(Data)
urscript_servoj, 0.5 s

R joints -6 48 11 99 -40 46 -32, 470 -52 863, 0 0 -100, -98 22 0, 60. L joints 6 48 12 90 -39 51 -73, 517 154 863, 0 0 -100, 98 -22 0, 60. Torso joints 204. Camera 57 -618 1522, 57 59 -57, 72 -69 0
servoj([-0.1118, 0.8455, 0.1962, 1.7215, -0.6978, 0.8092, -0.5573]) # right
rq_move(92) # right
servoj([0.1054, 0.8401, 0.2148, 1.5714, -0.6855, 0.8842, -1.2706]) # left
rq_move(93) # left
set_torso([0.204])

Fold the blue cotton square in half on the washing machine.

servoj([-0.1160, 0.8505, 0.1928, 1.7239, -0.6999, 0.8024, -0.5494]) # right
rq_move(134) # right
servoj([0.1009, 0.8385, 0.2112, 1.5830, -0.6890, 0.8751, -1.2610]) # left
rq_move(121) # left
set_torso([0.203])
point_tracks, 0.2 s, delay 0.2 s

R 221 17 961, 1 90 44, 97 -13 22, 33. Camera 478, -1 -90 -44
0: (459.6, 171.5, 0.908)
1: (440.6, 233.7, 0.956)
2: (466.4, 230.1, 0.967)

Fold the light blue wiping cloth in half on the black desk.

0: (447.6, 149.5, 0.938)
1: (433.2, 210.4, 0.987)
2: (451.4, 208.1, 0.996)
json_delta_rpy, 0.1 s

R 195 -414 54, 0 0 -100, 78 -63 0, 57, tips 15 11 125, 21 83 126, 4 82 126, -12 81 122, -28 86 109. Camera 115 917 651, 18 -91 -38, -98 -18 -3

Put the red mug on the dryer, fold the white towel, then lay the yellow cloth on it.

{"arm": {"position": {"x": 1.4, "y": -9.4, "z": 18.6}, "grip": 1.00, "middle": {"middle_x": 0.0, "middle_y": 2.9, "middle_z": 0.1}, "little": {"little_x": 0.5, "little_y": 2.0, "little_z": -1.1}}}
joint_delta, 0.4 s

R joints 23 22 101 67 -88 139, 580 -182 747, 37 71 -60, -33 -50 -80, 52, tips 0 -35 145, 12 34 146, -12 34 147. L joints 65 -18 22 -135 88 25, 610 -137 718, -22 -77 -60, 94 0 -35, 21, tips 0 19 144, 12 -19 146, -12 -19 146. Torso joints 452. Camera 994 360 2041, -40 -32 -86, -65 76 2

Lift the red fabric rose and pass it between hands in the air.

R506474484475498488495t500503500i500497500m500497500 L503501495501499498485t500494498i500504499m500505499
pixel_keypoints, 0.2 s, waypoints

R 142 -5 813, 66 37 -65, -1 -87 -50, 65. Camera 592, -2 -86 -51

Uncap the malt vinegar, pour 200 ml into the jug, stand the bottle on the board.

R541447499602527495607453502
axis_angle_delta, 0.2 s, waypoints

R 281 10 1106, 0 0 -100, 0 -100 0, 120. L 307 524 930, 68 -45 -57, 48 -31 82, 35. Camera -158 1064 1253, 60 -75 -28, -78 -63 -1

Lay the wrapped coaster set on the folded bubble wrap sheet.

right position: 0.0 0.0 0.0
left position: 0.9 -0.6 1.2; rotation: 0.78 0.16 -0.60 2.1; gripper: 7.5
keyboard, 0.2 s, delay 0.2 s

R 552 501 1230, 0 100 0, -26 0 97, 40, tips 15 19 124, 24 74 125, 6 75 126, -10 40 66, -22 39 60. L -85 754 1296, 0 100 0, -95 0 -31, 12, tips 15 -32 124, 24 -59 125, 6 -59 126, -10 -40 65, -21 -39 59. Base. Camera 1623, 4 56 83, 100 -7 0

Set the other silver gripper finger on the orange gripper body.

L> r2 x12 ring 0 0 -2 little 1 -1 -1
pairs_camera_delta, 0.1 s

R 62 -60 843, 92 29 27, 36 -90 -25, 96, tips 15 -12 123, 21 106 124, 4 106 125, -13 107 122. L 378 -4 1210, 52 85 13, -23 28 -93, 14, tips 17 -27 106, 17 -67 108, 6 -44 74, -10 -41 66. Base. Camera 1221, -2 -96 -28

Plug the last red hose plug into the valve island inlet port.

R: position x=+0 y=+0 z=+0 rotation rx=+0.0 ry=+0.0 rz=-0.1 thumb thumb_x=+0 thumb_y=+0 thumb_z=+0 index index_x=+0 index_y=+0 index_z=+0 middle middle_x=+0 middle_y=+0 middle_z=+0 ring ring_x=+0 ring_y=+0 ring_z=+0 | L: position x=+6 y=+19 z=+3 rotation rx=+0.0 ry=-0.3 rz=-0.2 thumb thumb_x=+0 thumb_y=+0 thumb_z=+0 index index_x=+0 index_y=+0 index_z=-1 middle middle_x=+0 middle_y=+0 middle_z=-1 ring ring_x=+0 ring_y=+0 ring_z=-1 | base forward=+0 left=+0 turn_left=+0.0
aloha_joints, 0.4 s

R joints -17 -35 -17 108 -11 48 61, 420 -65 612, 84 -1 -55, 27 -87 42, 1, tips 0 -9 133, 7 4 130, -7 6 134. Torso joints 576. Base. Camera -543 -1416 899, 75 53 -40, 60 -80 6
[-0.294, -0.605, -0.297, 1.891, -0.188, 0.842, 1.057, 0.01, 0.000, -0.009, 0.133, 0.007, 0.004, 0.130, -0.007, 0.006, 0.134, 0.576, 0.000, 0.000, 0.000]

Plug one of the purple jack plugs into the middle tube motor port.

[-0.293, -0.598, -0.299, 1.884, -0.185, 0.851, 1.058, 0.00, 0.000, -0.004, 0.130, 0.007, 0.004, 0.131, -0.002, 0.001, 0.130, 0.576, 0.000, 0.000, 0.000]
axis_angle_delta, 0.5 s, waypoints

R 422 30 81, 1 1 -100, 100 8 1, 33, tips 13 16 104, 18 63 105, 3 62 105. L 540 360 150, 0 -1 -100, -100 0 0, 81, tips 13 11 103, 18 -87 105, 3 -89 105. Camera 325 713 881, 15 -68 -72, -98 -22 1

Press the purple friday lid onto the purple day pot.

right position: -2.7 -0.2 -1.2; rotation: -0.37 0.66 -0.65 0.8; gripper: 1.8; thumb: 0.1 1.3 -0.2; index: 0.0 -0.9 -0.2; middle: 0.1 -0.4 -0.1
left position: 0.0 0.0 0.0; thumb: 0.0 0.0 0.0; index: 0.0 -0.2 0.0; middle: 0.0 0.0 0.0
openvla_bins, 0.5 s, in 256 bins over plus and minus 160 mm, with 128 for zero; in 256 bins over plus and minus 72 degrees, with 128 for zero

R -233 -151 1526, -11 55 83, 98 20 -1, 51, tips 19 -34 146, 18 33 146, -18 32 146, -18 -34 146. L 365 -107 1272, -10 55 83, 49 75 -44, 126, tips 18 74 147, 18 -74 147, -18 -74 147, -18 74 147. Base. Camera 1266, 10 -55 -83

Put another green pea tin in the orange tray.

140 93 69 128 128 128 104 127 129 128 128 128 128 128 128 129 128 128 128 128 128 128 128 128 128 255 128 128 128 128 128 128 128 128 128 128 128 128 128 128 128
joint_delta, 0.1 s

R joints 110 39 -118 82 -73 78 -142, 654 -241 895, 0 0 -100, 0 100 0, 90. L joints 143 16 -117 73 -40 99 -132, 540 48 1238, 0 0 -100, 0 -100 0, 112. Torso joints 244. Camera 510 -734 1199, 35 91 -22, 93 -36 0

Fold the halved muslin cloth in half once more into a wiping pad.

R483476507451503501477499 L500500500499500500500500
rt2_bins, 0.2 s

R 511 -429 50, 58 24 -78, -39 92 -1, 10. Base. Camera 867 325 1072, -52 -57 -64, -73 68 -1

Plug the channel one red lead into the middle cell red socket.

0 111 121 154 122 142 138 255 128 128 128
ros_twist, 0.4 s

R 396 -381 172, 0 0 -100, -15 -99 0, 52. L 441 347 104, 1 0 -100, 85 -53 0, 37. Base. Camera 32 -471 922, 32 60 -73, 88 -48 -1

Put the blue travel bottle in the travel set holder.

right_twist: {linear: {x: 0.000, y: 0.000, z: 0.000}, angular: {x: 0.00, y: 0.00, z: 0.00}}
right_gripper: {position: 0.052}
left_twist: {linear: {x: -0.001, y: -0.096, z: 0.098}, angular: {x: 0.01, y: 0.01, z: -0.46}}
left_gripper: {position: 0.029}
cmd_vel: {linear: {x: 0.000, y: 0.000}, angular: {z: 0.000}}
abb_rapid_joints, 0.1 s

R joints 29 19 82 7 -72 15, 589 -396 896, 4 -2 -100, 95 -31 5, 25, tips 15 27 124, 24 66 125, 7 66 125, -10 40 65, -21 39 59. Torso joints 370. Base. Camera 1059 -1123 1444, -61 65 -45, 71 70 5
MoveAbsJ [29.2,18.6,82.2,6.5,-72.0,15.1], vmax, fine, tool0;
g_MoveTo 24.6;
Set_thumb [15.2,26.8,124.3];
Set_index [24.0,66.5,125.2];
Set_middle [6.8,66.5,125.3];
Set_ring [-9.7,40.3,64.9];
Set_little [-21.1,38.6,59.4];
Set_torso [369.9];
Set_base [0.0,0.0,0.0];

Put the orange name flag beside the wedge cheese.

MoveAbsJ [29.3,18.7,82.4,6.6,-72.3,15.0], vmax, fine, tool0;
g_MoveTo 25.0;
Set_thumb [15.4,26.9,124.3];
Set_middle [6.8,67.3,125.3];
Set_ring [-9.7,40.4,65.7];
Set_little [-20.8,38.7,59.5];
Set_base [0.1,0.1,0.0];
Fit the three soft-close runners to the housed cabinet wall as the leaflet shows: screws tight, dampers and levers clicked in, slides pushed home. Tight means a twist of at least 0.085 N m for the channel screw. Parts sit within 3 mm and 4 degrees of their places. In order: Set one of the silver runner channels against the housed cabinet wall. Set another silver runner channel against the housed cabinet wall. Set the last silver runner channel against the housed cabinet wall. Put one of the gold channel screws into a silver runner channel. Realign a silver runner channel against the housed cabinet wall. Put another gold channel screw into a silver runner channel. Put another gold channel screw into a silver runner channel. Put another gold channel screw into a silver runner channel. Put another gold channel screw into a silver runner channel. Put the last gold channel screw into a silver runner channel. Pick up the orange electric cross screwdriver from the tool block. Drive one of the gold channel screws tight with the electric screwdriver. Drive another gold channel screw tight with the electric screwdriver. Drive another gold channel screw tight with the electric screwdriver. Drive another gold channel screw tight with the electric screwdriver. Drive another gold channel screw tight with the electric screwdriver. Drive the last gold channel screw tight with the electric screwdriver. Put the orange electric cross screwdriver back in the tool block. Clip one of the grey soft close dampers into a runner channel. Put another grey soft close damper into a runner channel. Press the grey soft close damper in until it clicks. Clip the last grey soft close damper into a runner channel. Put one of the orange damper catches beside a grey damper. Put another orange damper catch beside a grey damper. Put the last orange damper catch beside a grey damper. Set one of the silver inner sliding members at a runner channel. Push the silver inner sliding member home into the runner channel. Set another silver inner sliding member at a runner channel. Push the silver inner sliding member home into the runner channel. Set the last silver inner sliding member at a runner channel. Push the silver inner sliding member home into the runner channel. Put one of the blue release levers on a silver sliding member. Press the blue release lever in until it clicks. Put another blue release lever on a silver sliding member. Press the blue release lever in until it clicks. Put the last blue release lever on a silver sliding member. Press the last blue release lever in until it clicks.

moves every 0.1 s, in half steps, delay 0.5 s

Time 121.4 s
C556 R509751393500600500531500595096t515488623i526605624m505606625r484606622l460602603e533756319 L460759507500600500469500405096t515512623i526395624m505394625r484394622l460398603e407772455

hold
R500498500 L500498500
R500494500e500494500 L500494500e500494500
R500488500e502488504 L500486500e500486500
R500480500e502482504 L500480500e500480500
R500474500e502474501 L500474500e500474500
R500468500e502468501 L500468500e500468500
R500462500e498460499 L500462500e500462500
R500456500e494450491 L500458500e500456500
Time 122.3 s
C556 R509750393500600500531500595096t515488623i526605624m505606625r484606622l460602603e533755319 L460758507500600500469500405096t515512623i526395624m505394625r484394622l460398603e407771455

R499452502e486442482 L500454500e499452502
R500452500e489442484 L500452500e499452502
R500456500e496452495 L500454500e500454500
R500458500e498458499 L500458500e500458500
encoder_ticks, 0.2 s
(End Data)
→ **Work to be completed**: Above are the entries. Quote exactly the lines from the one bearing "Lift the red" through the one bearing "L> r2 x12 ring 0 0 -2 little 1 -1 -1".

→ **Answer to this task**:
Lift the red fabric rose and pass it between hands in the air.

R506474484475498488495t500503500i500497500m500497500 L503501495501499498485t500494498i500504499m500505499
pixel_keypoints, 0.2 s, waypoints

R 142 -5 813, 66 37 -65, -1 -87 -50, 65. Camera 592, -2 -86 -51

Uncap the malt vinegar, pour 200 ml into the jug, stand the bottle on the board.

R541447499602527495607453502
axis_angle_delta, 0.2 s, waypoints

R 281 10 1106, 0 0 -100, 0 -100 0, 120. L 307 524 930, 68 -45 -57, 48 -31 82, 35. Camera -158 1064 1253, 60 -75 -28, -78 -63 -1

Lay the wrapped coaster set on the folded bubble wrap sheet.

right position: 0.0 0.0 0.0
left position: 0.9 -0.6 1.2; rotation: 0.78 0.16 -0.60 2.1; gripper: 7.5
keyboard, 0.2 s, delay 0.2 s

R 552 501 1230, 0 100 0, -26 0 97, 40, tips 15 19 124, 24 74 125, 6 75 126, -10 40 66, -22 39 60. L -85 754 1296, 0 100 0, -95 0 -31, 12, tips 15 -32 124, 24 -59 125, 6 -59 126, -10 -40 65, -21 -39 59. Base. Camera 1623, 4 56 83, 100 -7 0

Set the other silver gripper finger on the orange gripper body.

L> r2 x12 ring 0 0 -2 little 1 -1 -1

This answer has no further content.